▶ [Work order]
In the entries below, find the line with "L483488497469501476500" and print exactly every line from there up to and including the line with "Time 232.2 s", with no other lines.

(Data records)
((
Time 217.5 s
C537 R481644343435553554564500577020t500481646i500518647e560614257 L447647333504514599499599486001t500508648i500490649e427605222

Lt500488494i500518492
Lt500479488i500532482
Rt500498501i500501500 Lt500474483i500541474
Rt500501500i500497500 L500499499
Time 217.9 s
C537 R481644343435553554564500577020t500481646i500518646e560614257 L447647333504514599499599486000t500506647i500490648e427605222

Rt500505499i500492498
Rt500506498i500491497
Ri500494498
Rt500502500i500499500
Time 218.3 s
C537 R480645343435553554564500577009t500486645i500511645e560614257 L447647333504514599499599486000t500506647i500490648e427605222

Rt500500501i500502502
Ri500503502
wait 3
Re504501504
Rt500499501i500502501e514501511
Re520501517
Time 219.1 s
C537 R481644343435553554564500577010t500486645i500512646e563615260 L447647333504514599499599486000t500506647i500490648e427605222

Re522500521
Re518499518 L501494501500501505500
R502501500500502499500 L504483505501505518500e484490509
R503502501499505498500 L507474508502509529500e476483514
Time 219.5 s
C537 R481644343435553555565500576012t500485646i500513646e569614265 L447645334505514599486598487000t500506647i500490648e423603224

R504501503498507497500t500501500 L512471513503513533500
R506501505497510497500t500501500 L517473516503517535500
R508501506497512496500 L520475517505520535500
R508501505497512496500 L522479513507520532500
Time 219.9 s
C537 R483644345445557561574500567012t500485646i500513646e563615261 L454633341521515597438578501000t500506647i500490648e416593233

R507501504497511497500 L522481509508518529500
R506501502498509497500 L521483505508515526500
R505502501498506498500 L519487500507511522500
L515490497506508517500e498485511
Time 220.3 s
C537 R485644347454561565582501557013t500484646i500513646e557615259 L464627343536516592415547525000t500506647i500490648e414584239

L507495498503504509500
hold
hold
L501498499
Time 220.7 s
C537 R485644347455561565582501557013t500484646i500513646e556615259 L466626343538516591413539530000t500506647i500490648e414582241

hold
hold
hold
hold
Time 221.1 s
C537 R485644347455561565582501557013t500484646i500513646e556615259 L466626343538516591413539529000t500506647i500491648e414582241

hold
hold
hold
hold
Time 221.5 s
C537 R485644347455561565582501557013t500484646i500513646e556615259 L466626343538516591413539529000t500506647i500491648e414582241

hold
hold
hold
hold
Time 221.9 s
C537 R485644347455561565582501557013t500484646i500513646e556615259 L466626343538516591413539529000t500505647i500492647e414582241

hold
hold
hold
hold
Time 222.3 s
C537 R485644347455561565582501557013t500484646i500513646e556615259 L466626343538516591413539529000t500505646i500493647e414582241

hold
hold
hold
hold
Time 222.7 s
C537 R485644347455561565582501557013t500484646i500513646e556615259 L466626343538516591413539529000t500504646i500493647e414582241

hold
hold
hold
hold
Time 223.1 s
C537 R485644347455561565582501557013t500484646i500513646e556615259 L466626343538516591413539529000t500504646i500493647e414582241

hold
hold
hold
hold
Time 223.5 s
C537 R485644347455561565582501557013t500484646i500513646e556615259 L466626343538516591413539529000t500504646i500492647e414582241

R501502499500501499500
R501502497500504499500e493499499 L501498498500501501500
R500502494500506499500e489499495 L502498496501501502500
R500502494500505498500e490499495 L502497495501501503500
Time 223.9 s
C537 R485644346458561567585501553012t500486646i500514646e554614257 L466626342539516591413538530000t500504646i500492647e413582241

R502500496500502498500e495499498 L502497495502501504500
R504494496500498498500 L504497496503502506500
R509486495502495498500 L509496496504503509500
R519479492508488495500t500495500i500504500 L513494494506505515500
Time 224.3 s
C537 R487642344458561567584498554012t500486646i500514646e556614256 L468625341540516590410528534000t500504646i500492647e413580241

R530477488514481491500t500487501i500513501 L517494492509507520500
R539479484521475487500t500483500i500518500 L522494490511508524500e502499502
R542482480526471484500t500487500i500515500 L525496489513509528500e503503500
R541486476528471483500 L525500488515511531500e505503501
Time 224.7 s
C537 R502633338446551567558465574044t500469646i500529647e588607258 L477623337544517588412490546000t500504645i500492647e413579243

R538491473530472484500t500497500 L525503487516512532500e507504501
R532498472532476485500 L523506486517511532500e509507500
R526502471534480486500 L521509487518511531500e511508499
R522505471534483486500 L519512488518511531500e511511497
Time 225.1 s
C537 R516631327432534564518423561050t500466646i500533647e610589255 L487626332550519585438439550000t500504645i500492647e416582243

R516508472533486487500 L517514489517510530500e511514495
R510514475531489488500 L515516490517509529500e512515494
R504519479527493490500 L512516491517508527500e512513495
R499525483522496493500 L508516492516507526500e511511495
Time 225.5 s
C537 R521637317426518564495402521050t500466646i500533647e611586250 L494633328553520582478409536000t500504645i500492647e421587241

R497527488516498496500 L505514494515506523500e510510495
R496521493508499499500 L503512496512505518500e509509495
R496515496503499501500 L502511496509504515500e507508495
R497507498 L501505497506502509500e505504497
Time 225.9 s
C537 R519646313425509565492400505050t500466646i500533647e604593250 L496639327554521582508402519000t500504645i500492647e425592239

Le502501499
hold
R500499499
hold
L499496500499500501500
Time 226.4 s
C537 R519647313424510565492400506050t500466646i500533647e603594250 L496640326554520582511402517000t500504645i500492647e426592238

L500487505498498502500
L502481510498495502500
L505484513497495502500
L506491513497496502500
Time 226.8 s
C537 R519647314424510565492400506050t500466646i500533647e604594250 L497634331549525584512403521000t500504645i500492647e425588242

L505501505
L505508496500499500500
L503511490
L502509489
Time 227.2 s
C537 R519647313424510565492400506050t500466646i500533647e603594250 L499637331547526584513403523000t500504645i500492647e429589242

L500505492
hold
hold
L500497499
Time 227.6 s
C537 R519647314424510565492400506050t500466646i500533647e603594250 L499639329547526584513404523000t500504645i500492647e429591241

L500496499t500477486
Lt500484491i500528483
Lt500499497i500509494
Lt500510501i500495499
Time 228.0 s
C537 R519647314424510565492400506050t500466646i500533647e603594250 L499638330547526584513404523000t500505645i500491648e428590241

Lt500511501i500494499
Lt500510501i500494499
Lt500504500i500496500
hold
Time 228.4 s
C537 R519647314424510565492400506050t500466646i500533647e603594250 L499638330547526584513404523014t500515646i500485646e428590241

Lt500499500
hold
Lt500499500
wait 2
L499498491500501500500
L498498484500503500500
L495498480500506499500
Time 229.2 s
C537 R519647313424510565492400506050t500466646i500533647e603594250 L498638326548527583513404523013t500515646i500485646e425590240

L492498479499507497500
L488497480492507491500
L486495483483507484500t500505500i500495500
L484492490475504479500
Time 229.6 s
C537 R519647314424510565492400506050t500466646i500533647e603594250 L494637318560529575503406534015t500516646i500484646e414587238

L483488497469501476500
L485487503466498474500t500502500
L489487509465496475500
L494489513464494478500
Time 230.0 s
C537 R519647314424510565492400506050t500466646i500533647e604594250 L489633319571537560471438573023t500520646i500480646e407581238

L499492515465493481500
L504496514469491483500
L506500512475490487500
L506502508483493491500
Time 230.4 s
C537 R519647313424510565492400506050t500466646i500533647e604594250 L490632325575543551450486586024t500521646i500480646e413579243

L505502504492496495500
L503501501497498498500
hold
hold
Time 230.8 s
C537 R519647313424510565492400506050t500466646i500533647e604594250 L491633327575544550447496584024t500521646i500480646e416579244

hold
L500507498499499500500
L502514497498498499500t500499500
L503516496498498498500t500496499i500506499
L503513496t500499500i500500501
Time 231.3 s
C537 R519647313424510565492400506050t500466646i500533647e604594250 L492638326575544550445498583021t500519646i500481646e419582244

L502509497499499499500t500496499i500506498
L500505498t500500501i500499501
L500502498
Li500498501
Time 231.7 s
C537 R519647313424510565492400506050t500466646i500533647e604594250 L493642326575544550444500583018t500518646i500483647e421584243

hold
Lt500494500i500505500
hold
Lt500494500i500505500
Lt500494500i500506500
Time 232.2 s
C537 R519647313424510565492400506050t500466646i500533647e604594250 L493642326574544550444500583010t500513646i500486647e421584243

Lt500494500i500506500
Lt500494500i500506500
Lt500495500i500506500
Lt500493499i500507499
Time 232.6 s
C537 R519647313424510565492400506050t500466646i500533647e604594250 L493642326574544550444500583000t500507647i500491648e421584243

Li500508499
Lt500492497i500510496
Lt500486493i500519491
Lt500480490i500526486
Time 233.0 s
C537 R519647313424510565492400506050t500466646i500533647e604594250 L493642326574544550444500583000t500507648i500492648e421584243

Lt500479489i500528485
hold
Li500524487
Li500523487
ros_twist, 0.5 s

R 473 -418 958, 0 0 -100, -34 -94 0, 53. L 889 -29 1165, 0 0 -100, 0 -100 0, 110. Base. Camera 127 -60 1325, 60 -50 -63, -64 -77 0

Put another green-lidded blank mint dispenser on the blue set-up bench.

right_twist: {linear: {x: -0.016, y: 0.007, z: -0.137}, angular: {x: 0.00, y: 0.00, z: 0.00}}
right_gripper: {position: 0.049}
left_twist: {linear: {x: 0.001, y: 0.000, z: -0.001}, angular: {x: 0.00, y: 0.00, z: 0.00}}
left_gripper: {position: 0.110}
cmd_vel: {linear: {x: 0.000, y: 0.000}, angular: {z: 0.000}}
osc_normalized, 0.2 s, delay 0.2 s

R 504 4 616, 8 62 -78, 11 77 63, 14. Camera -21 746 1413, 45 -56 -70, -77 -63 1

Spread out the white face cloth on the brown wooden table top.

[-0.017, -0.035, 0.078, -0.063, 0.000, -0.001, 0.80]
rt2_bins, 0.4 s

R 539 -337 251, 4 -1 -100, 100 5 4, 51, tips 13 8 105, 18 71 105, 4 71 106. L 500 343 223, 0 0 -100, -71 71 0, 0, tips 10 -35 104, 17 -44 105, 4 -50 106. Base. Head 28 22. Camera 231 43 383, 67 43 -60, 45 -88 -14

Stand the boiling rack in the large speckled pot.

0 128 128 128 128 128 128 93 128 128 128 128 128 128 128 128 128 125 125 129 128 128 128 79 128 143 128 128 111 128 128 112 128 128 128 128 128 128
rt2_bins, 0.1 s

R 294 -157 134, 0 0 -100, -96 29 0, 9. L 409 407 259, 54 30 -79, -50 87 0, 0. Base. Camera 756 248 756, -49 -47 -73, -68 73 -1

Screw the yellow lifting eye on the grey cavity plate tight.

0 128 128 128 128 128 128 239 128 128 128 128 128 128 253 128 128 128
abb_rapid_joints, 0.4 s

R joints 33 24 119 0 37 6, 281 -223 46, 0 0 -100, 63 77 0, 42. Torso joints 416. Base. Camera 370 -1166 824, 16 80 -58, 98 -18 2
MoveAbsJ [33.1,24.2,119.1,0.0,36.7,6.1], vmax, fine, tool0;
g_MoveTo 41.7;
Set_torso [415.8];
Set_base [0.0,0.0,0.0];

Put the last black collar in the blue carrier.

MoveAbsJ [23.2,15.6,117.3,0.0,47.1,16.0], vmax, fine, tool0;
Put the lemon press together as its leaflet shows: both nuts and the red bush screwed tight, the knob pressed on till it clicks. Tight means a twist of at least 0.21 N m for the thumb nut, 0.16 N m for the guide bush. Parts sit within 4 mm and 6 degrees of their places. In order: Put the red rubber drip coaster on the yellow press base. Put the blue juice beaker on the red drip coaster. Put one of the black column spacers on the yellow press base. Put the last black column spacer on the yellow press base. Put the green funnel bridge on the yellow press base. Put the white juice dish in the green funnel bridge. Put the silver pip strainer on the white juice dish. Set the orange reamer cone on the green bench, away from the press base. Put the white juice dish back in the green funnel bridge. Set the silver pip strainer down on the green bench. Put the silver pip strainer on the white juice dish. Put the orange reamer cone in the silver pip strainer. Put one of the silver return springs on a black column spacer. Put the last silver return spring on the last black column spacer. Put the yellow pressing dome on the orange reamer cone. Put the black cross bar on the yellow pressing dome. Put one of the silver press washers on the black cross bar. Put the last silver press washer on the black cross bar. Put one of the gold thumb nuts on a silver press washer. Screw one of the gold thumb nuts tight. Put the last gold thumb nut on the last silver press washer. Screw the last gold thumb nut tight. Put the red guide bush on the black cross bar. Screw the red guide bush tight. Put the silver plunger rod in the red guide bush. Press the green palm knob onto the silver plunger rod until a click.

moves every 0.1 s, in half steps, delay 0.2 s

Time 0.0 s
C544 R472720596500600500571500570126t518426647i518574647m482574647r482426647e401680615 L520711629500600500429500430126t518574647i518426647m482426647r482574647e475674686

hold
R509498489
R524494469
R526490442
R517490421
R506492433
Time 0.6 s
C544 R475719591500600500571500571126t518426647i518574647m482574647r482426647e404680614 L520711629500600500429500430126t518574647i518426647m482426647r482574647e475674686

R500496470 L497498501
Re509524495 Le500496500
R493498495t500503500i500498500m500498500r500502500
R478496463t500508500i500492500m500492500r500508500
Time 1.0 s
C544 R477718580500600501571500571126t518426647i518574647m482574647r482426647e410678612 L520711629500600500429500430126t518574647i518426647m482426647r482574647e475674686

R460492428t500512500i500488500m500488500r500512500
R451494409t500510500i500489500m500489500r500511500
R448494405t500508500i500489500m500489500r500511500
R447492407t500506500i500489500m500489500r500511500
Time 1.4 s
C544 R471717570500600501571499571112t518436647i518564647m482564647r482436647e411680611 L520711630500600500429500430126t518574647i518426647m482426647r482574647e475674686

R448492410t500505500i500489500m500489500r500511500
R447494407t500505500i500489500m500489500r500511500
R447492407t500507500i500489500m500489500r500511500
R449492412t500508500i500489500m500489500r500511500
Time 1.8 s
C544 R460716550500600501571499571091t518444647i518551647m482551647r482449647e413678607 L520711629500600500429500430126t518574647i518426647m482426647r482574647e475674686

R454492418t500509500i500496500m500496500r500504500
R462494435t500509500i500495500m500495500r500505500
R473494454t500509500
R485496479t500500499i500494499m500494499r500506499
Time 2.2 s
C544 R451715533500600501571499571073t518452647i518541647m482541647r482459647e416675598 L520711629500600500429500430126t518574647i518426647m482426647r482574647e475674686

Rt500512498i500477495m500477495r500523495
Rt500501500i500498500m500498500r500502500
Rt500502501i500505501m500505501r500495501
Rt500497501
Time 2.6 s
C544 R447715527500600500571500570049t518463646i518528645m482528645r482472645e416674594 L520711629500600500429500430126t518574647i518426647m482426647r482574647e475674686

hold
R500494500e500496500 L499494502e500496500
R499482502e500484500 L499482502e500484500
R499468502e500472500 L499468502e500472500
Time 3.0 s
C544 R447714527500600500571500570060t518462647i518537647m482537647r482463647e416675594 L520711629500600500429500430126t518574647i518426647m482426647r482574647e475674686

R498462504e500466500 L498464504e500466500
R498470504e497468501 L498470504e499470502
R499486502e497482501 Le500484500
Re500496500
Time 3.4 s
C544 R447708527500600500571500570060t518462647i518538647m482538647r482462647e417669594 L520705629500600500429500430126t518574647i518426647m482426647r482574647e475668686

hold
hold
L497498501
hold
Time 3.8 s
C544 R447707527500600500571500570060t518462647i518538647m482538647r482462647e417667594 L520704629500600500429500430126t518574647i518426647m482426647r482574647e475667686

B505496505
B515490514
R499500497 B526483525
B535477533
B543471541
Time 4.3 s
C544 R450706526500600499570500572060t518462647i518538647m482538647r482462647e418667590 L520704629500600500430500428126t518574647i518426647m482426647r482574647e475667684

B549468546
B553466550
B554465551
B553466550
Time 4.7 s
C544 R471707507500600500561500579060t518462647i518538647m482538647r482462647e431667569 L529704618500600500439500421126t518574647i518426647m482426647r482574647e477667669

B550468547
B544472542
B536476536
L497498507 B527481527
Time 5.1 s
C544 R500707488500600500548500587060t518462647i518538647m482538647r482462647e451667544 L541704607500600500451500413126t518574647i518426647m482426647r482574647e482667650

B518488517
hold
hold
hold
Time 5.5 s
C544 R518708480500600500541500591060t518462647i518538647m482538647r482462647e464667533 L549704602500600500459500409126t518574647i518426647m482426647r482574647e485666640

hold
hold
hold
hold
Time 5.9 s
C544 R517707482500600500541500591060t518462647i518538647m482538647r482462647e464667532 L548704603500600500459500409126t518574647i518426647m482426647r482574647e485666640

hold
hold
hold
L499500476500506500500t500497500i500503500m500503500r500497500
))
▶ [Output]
L483488497469501476500
L485487503466498474500t500502500
L489487509465496475500
L494489513464494478500
Time 230.0 s
C537 R519647314424510565492400506050t500466646i500533647e604594250 L489633319571537560471438573023t500520646i500480646e407581238

L499492515465493481500
L504496514469491483500
L506500512475490487500
L506502508483493491500
Time 230.4 s
C537 R519647313424510565492400506050t500466646i500533647e604594250 L490632325575543551450486586024t500521646i500480646e413579243

L505502504492496495500
L503501501497498498500
hold
hold
Time 230.8 s
C537 R519647313424510565492400506050t500466646i500533647e604594250 L491633327575544550447496584024t500521646i500480646e416579244

hold
L500507498499499500500
L502514497498498499500t500499500
L503516496498498498500t500496499i500506499
L503513496t500499500i500500501
Time 231.3 s
C537 R519647313424510565492400506050t500466646i500533647e604594250 L492638326575544550445498583021t500519646i500481646e419582244

L502509497499499499500t500496499i500506498
L500505498t500500501i500499501
L500502498
Li500498501
Time 231.7 s
C537 R519647313424510565492400506050t500466646i500533647e604594250 L493642326575544550444500583018t500518646i500483647e421584243

hold
Lt500494500i500505500
hold
Lt500494500i500505500
Lt500494500i500506500
Time 232.2 s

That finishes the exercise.